If you never really understood how joins work, or if you're somewhat familiar with .joins
but hardly grasp what .left_outer_joins
does, this is the blog post you need.
I voluntarily won't talk about the other join types because this article mainly targets Ruby on Rails developers. In this context, most of us will probably never need more than INNER JOIN
and LEFT OUTER JOIN
. My goal is to help you understand how these two work. After reading this post, it'll become easy for you to understand the other ones on your own.
The secret to understanding SQL joins
Here it is: when you perform an SQL join, your database engine creates some kind of virtual table composed of both tables. Bear with me, I'll explain this in a bit.
Context
Let's say we have the following setup:
class Book < ApplicationRecord
belongs_to :category, optional: true
end
class Category < ApplicationRecord
has_many :books
end
3.times { Category.create }
Book.create(category: Category.first)
Book.create(category: Category.first)
Book.create(category: Category.second)
Book.create
Our database would look like this:
Building a temporary table
When you perform a join like Category.joins(:books)

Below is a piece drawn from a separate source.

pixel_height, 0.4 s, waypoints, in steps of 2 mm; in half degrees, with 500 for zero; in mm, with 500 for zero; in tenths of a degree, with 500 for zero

for instance, your database builds a temporary table that looks like this:
Here, what we call the left side is the categories
table, and what we call the right side is the books
table.
If we did Book.joins(:categories)
, the temporary table would have been built the other way around: books would've been left and categories would've been right.
How is the temporary table filled?
The goal of the database is to represent, in this temp table, all the records of both categories
and books
tables. This means that:
- a category that has no book associated will appear once, the book-side will be filled with
NULL
- a book that has no category associated will appear once, the category-side will be filled with
NULL
- a category that has only one book associated will result in a single row (representing both the category and its associated book)

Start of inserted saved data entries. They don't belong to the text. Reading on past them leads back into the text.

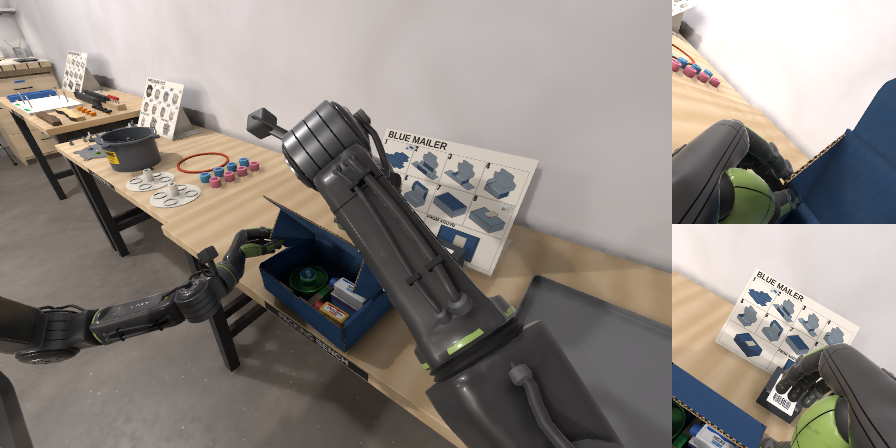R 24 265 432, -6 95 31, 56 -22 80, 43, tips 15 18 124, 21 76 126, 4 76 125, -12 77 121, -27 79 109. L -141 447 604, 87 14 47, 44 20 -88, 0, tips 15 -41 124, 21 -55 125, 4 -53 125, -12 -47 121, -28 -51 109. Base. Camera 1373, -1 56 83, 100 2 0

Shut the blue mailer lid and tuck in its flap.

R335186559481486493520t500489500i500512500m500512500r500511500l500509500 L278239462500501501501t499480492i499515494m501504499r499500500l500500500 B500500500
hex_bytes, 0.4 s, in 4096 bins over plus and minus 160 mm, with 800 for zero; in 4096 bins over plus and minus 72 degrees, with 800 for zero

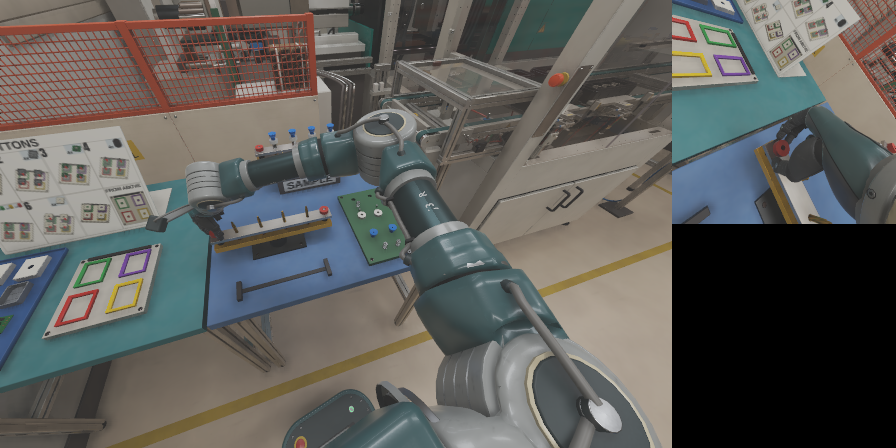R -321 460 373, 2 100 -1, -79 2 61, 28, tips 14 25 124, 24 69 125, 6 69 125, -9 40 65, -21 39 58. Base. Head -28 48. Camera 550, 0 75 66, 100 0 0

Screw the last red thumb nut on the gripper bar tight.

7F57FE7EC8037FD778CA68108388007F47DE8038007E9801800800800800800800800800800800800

- a category that has 2 books associated will result in 2 rows: this category will appear twice, each time with a different book associated
The left-side table may thus have duplicate records.

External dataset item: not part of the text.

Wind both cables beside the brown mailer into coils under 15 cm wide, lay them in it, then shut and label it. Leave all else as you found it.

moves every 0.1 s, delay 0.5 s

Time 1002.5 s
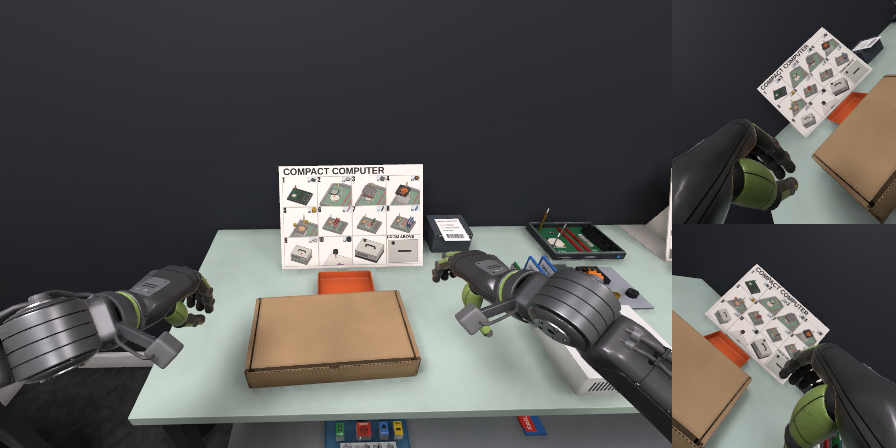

Now that the rows are built, let's talk about how rows are selected.
#joins
.joins
performs an INNER JOIN
. It selects only rows that have both a left and a right side present.
irb(main):001:0> Category.joins(:books).all
(0.4ms) SELECT sqlite_version(*)
Category Load (0.1ms) SELECT "categories".* FROM "categories" INNER JOIN "books" ON "books"."category_id" = "categories"."id"
=>
[#<Category:0x0000563b67314748 id: 1, ...>,
#<Category:0x00007f070442fbc8 id: 1, ...>,
#<Category:0x00007f070442fb00 id: 2, ...>]
#left_outer_joins
.left_outer_joins
(or its alias .left_join
) performs a LEFT OUTER JOIN
. It selects all rows that have a left side present, no matter whether they have a right side present or not.
irb(main):002:0> Category.left_outer_joins(:books).all
Category Load (0.7ms) SELECT "categories".* FROM "categories" LEFT OUTER JOIN "books" ON "books"."category_id" = "categories"."id"
=>
[#<Category:0x00007f0704821998 id: 1, ...>,
#<Category:0x00007f07048218d0 id: 1, ...>,
#<Category:0x00007f07048217e0 id: 2, ...>,
#<Category:0x00007f07048216f0 id: 3, ...>]
#distinct
Now that you understand how rows are built and selected, you understand why there might be duplicates on the left side. To get rid of them, you can call .distinct
:
irb(main):001:0> Category.joins(:books)
(0.5ms) SELECT sqlite_version(*)
Category Load (0.1ms) SELECT "categories".* FROM "categories" INNER JOIN "books" ON "books"."category_id" = "categories"."id"
=>
[#<Category:0x00007f736480bf40 id: 1, ...>,
#<Category:0x000055a59cc93000 id: 1, ...>,
#<Category:0x000055a59cc92e70 id: 2, ...>]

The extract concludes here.